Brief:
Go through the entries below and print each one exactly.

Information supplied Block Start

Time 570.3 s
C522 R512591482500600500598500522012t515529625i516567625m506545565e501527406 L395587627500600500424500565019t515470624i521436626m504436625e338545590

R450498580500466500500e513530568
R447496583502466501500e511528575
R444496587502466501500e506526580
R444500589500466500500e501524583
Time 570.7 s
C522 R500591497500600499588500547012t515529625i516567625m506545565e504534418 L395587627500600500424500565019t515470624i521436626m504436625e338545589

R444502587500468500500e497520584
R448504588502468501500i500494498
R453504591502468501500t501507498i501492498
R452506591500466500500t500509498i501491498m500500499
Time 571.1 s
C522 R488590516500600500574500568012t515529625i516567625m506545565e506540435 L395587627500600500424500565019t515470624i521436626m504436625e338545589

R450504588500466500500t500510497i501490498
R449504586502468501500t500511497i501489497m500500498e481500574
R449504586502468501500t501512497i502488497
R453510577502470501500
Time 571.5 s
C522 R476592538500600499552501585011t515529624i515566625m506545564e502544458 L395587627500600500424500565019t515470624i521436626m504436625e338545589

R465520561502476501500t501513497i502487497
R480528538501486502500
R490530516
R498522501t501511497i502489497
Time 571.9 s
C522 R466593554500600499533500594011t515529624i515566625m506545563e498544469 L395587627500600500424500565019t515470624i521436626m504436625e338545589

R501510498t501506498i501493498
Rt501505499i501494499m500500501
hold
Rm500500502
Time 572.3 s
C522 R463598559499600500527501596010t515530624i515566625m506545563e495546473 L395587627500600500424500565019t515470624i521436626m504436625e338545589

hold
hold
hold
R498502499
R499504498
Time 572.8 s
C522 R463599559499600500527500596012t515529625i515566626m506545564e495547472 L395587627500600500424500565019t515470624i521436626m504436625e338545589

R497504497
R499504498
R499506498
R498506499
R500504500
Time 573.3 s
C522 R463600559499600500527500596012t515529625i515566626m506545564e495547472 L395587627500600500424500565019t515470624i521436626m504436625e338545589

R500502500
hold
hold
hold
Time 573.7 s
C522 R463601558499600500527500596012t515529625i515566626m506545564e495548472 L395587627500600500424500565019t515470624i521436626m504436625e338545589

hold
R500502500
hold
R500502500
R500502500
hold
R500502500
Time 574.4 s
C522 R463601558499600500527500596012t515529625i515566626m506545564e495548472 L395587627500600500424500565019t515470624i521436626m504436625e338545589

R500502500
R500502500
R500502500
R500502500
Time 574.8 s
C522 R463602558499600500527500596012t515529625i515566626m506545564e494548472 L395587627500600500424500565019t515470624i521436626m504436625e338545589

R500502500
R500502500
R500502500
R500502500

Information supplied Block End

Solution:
Time 570.3 s
C522 R512591482500600500598500522012t515529625i516567625m506545565e501527406 L395587627500600500424500565019t515470624i521436626m504436625e338545590

R450498580500466500500e513530568
R447496583502466501500e511528575
R444496587502466501500e506526580
R444500589500466500500e501524583
Time 570.7 s
C522 R500591497500600499588500547012t515529625i516567625m506545565e504534418 L395587627500600500424500565019t515470624i521436626m504436625e338545589

R444502587500468500500e497520584
R448504588502468501500i500494498
R453504591502468501500t501507498i501492498
R452506591500466500500t500509498i501491498m500500499
Time 571.1 s
C522 R488590516500600500574500568012t515529625i516567625m506545565e506540435 L395587627500600500424500565019t515470624i521436626m504436625e338545589

R450504588500466500500t500510497i501490498
R449504586502468501500t500511497i501489497m500500498e481500574
R449504586502468501500t501512497i502488497
R453510577502470501500
Time 571.5 s
C522 R476592538500600499552501585011t515529624i515566625m506545564e502544458 L395587627500600500424500565019t515470624i521436626m504436625e338545589

R465520561502476501500t501513497i502487497
R480528538501486502500
R490530516
R498522501t501511497i502489497
Time 571.9 s
C522 R466593554500600499533500594011t515529624i515566625m506545563e498544469 L395587627500600500424500565019t515470624i521436626m504436625e338545589

R501510498t501506498i501493498
Rt501505499i501494499m500500501
hold
Rm500500502
Time 572.3 s
C522 R463598559499600500527501596010t515530624i515566625m506545563e495546473 L395587627500600500424500565019t515470624i521436626m504436625e338545589

hold
hold
hold
R498502499
R499504498
Time 572.8 s
C522 R463599559499600500527500596012t515529625i515566626m506545564e495547472 L395587627500600500424500565019t515470624i521436626m504436625e338545589

R497504497
R499504498
R499506498
R498506499
R500504500
Time 573.3 s
C522 R463600559499600500527500596012t515529625i515566626m506545564e495547472 L395587627500600500424500565019t515470624i521436626m504436625e338545589

R500502500
hold
hold
hold
Time 573.7 s
C522 R463601558499600500527500596012t515529625i515566626m506545564e495548472 L395587627500600500424500565019t515470624i521436626m504436625e338545589

hold
R500502500
hold
R500502500
R500502500
hold
R500502500
Time 574.4 s
C522 R463601558499600500527500596012t515529625i515566626m506545564e495548472 L395587627500600500424500565019t515470624i521436626m504436625e338545589

R500502500
R500502500
R500502500
R500502500
Time 574.8 s
C522 R463602558499600500527500596012t515529625i515566626m506545564e494548472 L395587627500600500424500565019t515470624i521436626m504436625e338545589

R500502500
R500502500
R500502500
R500502500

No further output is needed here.